The problem begins with understanding square geometry, which is the foundation of this exercise. A square is a geometric shape with four equal sides and four right angles. Squares are simple, yet exploring their properties and transformations unveils rich mathematical concepts.

• Original square: The exercise starts with a square that has a side length of 1. This makes it easy to compute its area and perimeter straightforwardly.
• Midpoints and new squares: By connecting the midpoints of the sides, a new, smaller square is formed inside the original one. This isn’t just a smaller version though — it has unique geometric properties based on its formation.
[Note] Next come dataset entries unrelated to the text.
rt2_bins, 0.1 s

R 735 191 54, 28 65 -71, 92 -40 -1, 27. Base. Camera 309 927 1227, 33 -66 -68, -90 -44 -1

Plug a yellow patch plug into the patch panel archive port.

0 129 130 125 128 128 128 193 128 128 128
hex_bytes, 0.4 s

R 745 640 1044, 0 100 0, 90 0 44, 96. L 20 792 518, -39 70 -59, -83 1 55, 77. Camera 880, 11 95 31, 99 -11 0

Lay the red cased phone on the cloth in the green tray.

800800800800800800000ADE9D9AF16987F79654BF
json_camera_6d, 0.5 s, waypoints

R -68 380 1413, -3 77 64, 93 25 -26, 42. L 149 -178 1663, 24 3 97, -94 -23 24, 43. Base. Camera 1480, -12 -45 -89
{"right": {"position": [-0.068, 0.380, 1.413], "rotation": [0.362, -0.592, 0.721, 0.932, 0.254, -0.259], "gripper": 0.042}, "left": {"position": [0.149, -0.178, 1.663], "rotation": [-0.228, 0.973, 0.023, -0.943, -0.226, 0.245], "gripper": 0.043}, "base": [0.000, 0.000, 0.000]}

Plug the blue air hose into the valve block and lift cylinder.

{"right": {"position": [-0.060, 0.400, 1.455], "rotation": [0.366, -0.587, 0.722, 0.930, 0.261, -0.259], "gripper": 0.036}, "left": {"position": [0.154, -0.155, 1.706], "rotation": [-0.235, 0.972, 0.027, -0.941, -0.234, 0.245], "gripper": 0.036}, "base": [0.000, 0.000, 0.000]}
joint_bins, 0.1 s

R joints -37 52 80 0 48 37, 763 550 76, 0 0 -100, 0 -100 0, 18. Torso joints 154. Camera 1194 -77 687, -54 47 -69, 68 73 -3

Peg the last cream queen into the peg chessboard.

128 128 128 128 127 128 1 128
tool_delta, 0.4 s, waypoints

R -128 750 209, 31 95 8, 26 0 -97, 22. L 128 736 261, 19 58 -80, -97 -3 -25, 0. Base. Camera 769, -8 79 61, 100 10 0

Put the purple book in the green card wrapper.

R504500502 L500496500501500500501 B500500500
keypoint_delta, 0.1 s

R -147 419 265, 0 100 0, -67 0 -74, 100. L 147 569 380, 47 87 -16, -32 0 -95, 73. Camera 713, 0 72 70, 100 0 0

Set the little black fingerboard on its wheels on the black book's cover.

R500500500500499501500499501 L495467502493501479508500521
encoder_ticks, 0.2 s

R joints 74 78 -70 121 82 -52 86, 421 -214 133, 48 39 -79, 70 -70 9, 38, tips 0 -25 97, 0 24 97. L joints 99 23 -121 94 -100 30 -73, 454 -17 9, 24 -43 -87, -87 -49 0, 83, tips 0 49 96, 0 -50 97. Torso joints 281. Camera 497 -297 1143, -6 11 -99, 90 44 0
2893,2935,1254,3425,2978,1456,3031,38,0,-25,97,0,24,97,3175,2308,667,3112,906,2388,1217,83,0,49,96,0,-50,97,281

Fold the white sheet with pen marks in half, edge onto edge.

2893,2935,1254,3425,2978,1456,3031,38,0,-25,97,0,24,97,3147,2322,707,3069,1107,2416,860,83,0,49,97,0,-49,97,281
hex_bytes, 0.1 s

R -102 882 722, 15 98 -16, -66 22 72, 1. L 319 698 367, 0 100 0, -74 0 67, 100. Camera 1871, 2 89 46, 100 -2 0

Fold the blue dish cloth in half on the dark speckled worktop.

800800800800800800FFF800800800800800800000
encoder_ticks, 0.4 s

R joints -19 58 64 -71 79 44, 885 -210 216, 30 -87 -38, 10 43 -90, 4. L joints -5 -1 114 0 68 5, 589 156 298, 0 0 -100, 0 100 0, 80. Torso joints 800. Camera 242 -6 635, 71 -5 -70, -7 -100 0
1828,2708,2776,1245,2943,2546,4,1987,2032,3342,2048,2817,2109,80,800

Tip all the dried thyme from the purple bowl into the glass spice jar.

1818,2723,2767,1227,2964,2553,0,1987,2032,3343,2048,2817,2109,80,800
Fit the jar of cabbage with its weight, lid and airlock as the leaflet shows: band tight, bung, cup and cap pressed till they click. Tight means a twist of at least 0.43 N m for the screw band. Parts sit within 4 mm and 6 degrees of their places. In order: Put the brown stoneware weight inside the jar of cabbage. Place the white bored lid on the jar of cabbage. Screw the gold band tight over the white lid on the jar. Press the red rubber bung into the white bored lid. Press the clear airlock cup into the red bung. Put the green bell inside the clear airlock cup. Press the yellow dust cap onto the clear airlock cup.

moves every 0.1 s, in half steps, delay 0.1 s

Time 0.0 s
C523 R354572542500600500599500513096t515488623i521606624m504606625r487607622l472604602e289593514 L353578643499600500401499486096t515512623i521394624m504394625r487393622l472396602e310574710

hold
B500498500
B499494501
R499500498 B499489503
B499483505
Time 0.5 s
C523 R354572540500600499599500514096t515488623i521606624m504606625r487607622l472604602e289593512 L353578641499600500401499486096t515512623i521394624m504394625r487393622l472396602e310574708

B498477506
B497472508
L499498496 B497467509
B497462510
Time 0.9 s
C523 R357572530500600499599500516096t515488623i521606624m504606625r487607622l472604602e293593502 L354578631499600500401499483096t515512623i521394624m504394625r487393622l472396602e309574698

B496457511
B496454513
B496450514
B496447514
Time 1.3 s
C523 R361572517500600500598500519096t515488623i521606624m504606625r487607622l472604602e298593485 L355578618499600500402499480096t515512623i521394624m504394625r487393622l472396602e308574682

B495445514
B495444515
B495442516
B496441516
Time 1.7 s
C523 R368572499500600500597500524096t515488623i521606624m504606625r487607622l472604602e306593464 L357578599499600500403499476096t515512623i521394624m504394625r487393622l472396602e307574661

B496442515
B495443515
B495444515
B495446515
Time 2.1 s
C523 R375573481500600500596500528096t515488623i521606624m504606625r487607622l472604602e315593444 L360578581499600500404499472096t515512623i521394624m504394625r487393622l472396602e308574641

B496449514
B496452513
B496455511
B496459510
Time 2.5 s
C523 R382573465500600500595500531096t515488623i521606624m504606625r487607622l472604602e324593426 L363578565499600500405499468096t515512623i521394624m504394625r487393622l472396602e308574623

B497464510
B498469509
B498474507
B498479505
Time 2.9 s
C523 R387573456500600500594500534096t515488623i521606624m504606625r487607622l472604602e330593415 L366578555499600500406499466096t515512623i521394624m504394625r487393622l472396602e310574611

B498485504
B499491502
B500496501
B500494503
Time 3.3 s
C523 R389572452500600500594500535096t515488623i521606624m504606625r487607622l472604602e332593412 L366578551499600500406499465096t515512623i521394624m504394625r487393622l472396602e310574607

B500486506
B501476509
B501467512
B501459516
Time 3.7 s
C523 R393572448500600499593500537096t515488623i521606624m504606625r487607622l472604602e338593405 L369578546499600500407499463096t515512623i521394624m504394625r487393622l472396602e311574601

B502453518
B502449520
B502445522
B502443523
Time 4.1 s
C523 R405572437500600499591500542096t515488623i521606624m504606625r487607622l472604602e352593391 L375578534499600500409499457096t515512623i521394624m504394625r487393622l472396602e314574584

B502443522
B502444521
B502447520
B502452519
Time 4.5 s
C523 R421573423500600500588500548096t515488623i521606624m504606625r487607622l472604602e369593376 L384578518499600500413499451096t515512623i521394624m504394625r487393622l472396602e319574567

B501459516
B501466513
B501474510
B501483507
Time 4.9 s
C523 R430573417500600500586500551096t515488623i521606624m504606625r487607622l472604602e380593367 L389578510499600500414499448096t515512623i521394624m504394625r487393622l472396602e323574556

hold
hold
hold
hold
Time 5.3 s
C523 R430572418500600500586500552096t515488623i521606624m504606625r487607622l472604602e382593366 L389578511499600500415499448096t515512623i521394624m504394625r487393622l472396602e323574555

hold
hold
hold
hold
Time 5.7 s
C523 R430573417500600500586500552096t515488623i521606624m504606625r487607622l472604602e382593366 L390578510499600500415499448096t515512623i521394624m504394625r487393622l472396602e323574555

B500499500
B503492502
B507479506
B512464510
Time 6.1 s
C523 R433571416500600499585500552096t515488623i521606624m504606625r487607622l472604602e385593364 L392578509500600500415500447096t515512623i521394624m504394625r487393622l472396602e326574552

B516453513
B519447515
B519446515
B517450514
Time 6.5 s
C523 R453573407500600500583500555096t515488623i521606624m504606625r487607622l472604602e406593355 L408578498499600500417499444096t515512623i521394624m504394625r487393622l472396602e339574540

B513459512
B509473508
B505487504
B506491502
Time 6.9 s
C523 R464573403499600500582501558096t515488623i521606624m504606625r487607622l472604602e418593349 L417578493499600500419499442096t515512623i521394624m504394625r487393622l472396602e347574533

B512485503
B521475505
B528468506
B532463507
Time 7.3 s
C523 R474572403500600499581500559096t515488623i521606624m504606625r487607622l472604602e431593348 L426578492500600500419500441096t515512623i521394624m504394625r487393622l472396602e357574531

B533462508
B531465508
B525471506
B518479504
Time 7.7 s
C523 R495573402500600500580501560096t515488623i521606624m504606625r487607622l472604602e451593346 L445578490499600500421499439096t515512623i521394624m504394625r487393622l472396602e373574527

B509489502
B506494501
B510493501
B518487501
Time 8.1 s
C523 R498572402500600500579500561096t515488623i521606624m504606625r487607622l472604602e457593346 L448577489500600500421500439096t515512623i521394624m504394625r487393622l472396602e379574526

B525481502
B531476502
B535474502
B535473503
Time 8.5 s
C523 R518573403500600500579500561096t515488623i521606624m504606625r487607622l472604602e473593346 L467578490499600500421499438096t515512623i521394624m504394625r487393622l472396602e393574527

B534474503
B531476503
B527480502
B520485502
The key factor to understand here is that each subsequent square has a side length determined by the previous square's side length multiplied by the factor of \(\frac{1}{\sqrt{2}}\). Hence, the characteristics of each new square are governed by this scale factor.

Calculating the sum of areas of these squares involves recognizing the infinite geometric series present. Let's delve deeper:

• The first square has an area of 1, as given by its side length 1 (i.e., \(1^2 = 1\)).
• Each subsequent square has an area impacted by the repeated scaling of side lengths, calculated as \((\frac{1}{2})^{n-1}\) for the nth square. The factor \(\frac{1}{2}\) comes from squaring the side length's scale factor \(\frac{1}{\sqrt{2}}\).

The formula for the sum of an infinite geometric series, \[ S = \frac{a_1}{1 - r} \]where \(a_1\) is the first term and \(r\) is the common ratio, allows us to sum these areas. Here, \(a_1 = 1\) and \(r = \frac{1}{2}\), leading to a total sum of areas as 2. This result showcases the convergence of infinite series and how significantly they apply in geometric transformations.

The task also involves summing the perimeters of these infinite squares, another geometric series challenge.

• The initial square's perimeter is 4, being twice the sum of its sides.
• Each new square’s perimeter is derived from multiplying its side length by 4. As each side length scales by \(\frac{1}{\sqrt{2}}\), the nth square's perimeter is \(4 \times (\frac{1}{\sqrt{2}})^{n-1}\).

For an infinite geometric series, this perimeter continues. Using \[ P = \frac{a_1}{1 - r} \]where \(a_1 = 4\) and \(r = \frac{1}{\sqrt{2}}\), the calculation yields \[ P = \frac{4\sqrt{2}}{\sqrt{2} - 1} \]. Simplifying further through rationalization gives us the sum of perimeters as \(8(\sqrt{2} + 1)\). This showcases how geometric series assist in making sense of infinite constructs elegantly and how calculus helps resolve what first seems undefined.